We start with polar coordinates of a point $P=(r,\theta)$ vs its Cartesian form $(x,y)$. You know $x=r\cos\theta, y=r\sin\theta$. Now rotate the point $P$ by an angle of $\alpha$ with respect to origin so its angle with respect to $x$ axis becomes $\theta+\alpha$. Its new polar coordinates is $P'=(r,\theta+\alpha)$ and its new Cartesian coordinates $(x',y')$, where $x'=r\cos(\theta+\alpha), y'=r\sin(\theta+\alpha)$. Use trig identities to expand these
$x'=r(\cos \theta \cos \alpha -\sin \theta \sin \alpha)=x\cos \alpha -y \sin\alpha$, and
$ y'=r(\sin\theta\cos\alpha+\cos\theta\sin\alpha)=y\cos\alpha+x\sin\alpha$.
If you write these as a matrix equation you can finish your problem.
$
\left[ \begin{array}{c} x' \\ y' \end{array} \right] = \begin{bmatrix} \cos \alpha & -\sin \alpha \\
\sin \alpha & \cos \alpha \\ \end{bmatrix} \times \left[ \begin{array}{c} x \\ y \end{array} \right]
$
If you have several rotation $\alpha_1, \cdots, \alpha_n$ then the effect of multiplying all the related matrices is the same as adding the given angles.

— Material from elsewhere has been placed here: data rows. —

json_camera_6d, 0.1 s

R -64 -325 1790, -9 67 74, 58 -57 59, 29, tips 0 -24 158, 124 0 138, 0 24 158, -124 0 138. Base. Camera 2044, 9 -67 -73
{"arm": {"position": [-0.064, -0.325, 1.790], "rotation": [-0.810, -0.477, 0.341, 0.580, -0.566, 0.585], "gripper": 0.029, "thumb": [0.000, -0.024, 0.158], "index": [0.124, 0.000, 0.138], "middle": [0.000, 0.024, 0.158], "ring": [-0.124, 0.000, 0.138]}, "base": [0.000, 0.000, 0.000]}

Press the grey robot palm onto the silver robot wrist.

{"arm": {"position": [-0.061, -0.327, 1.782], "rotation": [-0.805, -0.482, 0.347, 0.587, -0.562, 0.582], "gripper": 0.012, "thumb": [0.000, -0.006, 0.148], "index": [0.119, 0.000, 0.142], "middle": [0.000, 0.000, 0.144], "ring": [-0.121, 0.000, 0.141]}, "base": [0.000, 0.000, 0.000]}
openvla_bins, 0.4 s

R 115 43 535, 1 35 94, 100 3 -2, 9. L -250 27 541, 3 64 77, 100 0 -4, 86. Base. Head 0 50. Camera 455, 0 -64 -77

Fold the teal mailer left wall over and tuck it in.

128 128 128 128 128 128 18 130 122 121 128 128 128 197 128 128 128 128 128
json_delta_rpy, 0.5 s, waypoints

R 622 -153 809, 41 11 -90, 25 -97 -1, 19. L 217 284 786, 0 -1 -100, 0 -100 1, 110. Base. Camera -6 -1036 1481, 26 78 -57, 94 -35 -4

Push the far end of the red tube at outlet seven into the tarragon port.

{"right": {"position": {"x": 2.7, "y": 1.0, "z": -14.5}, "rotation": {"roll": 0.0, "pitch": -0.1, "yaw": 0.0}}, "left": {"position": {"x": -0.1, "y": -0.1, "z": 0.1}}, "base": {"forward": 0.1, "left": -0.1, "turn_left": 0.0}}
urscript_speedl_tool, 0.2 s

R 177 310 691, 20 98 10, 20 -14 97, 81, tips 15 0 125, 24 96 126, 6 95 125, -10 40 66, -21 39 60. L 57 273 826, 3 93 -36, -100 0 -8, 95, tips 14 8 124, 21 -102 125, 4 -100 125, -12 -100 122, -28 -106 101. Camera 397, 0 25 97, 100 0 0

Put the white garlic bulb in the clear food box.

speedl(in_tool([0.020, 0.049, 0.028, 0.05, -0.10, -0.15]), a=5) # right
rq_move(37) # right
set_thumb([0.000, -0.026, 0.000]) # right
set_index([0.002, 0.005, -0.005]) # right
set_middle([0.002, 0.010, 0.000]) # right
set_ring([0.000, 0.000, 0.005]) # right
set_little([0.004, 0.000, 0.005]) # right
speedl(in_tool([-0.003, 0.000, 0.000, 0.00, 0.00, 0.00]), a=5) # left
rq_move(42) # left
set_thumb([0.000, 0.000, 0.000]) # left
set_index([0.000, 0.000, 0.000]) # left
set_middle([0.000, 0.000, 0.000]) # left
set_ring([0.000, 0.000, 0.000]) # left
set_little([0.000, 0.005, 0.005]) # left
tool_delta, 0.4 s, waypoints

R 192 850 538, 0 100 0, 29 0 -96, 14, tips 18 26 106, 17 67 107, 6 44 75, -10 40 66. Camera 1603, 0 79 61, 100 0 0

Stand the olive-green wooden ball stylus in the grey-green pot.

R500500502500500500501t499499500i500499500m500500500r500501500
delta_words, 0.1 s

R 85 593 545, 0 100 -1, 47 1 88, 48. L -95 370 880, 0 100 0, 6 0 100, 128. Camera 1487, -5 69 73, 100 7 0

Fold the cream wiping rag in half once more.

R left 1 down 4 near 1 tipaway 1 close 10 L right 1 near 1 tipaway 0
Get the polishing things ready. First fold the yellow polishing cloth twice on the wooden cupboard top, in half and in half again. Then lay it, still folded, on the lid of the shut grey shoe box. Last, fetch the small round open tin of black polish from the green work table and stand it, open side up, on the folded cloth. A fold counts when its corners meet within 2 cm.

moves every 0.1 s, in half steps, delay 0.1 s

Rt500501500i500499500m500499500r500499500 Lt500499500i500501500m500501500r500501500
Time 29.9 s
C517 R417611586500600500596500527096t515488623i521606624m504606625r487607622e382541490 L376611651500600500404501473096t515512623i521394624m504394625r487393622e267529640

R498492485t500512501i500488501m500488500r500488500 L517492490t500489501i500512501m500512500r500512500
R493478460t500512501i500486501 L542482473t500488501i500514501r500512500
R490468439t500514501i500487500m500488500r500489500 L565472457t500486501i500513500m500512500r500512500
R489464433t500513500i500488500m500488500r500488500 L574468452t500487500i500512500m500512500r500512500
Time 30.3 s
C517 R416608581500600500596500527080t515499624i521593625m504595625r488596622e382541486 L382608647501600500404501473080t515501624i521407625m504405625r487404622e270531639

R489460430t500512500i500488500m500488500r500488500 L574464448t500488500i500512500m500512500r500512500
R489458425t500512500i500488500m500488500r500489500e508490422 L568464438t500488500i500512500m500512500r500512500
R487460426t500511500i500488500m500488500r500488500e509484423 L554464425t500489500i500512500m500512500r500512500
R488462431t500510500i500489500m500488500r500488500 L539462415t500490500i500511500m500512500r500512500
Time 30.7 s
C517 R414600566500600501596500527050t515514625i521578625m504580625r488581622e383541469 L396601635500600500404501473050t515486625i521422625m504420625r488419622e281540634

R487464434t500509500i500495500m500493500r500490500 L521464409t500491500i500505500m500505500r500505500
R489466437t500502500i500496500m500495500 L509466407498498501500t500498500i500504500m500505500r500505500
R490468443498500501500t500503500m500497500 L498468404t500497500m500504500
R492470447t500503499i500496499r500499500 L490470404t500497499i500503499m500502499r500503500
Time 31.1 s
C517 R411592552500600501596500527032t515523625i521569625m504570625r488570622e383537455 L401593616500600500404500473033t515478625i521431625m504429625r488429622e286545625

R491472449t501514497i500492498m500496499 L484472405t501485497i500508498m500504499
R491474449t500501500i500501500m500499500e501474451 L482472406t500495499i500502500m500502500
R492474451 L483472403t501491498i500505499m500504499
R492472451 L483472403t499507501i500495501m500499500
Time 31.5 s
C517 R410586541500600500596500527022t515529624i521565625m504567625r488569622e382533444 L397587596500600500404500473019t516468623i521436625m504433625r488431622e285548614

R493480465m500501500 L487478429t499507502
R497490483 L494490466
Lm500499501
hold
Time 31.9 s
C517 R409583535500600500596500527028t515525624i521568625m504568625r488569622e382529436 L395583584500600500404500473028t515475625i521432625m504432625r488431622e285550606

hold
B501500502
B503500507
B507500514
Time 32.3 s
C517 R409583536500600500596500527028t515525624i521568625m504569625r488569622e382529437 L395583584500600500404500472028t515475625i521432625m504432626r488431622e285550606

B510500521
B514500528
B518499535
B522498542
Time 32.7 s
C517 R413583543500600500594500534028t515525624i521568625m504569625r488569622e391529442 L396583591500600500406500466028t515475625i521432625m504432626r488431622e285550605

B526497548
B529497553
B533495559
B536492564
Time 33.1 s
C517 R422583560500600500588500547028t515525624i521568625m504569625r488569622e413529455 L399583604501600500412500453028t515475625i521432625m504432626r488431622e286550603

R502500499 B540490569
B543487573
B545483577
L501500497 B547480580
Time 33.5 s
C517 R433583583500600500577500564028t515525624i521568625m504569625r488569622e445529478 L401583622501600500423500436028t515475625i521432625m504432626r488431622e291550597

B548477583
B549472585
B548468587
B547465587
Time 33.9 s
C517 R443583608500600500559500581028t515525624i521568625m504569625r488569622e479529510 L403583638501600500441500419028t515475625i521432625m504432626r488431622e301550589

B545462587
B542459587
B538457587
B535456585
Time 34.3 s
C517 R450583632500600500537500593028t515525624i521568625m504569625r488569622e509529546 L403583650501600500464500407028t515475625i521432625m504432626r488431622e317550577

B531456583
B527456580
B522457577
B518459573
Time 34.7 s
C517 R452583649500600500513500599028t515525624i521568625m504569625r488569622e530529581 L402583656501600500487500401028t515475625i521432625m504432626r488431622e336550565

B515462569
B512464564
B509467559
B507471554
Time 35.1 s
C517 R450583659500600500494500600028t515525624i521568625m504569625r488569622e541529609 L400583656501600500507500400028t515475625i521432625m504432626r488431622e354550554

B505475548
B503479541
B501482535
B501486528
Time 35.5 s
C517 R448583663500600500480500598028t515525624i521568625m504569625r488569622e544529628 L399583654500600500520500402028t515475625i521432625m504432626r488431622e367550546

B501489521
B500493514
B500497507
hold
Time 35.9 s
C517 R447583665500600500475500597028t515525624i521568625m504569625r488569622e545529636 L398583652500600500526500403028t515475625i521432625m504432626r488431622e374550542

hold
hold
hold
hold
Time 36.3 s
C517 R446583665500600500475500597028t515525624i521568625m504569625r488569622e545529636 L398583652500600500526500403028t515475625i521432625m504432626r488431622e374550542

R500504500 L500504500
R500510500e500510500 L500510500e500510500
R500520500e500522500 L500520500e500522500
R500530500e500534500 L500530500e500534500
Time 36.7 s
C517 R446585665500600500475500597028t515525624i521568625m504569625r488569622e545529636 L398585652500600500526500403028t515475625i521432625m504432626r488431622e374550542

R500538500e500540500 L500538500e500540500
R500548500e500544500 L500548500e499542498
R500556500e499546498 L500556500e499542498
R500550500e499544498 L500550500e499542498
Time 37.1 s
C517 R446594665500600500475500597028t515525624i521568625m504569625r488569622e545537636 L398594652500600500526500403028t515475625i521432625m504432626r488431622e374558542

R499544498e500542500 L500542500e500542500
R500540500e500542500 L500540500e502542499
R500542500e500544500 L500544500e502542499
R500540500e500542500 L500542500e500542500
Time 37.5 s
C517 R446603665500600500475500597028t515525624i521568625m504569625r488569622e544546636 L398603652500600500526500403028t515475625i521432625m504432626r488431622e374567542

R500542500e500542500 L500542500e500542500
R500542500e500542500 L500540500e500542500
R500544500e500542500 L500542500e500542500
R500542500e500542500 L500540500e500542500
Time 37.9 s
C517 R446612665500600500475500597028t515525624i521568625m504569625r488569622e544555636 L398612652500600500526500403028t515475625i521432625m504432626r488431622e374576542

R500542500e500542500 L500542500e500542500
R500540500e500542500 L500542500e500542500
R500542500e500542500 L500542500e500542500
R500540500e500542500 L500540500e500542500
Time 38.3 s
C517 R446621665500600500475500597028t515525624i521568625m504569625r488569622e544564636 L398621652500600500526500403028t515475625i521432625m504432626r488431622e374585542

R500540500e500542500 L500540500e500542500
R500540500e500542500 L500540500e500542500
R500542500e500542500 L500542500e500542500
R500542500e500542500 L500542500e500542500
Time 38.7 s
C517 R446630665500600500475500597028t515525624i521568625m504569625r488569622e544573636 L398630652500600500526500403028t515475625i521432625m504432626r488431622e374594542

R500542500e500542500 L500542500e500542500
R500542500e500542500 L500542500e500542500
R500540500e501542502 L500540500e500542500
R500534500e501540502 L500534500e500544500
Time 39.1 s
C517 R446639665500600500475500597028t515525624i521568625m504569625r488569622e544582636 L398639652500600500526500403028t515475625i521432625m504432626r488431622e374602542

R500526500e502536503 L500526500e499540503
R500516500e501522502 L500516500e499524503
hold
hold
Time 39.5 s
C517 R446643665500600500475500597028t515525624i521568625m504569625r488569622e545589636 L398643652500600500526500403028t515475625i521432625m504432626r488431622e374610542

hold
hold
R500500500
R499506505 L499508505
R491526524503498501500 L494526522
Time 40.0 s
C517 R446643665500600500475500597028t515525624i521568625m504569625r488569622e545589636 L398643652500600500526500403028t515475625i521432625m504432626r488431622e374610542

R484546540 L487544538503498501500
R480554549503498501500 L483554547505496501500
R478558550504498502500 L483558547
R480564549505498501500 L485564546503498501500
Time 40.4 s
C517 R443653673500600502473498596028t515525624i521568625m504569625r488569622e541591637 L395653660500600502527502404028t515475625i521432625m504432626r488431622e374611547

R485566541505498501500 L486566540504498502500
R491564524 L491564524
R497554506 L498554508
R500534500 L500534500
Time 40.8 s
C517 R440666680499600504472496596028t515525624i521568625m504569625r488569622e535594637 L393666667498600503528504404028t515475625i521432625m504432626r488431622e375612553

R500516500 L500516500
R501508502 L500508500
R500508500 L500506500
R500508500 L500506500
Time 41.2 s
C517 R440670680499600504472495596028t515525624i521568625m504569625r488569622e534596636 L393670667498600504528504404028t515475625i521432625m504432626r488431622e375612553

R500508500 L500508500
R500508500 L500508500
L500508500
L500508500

In particular if you have $n$ rotations by the same angle $\alpha$ the result will be same as one rotation of $n\alpha$. In short
$
\begin{bmatrix} \cos \alpha & -\sin \alpha \\
\sin \alpha & \cos \alpha \\ \end{bmatrix}^n= \begin{bmatrix} \cos n\alpha & -\sin n\alpha \\
\sin n\alpha & \cos n\alpha \\ \end{bmatrix}$